This award is funded under the American Recovery and Reinvestment Act of 2009 (Public Law 111-5).
This project seeks to computationally approach the Hopkins-Miller higher real K-theory spectra, the algebraic K-theory of structured ring spectra, and motivic homotopy. In all three cases, the computations themselves are strongly related: there is a subtle interplay between the algebraic action of a finite group (be they automorphisms of a fixed formal group, the circle action on topological Hochschild homology, or the action of a Galois group) and the geometry of Thom spectra over the classifying spaces. In particular, our goals are threefold: (1) find a procedure to systematically determine the homotopy ring of the Hopkins-Miller higher real K-theory spectra EO_n(G) (this is joint with Hopkins and Ravenel), (2) better standing the Bokstedt-Hsiang-Madsen TR and TC machinery and the algebraic K-theory of basic chromatic spectra, and (3) use the standard techniques of algebraic topology to provide foundational computations in motivic homotopy.
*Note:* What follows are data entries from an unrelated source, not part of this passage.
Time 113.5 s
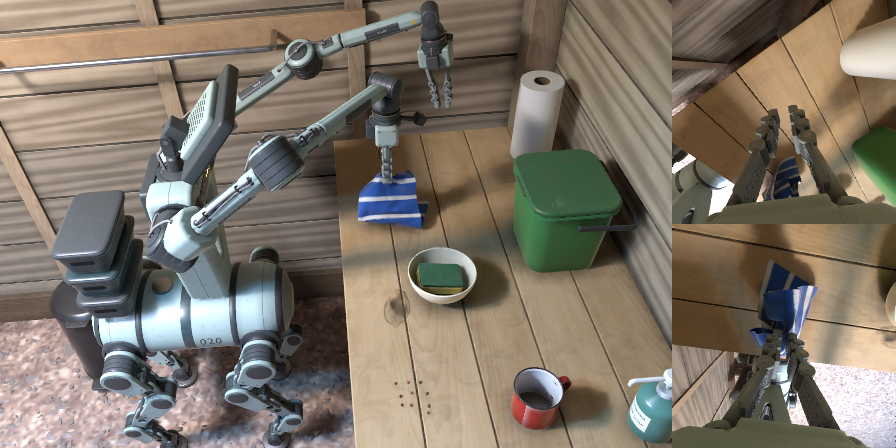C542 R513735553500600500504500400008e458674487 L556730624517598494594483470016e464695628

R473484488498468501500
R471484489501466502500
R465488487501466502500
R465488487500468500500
The goal of algebraic topology is to systematically build a connection between algebraic objects like numbers and topological objects like spaces. These connections are self-reinforcing: problems in algebra become problems in topology which are further refined into algebra, and much of modern algebraic topology relies heavily on the ways spaces themselves can be described more algebraically. This project exploits this connection in multiple ways. First, in trying to understand how to build spaces out of spheres, one encounters the problem of computing a large family of invariants: the homotopy groups of spheres. This has been a very active part of algebraic topology since the 1930s, and the first part of the project is to compute other, related rings which act as increasingly good approximations. Second, the recent developments allow a two-way interchange between classical questions about rings and structured spectra. In particular, this project seeks to better understand the algebraic objects using more geometrical constructions.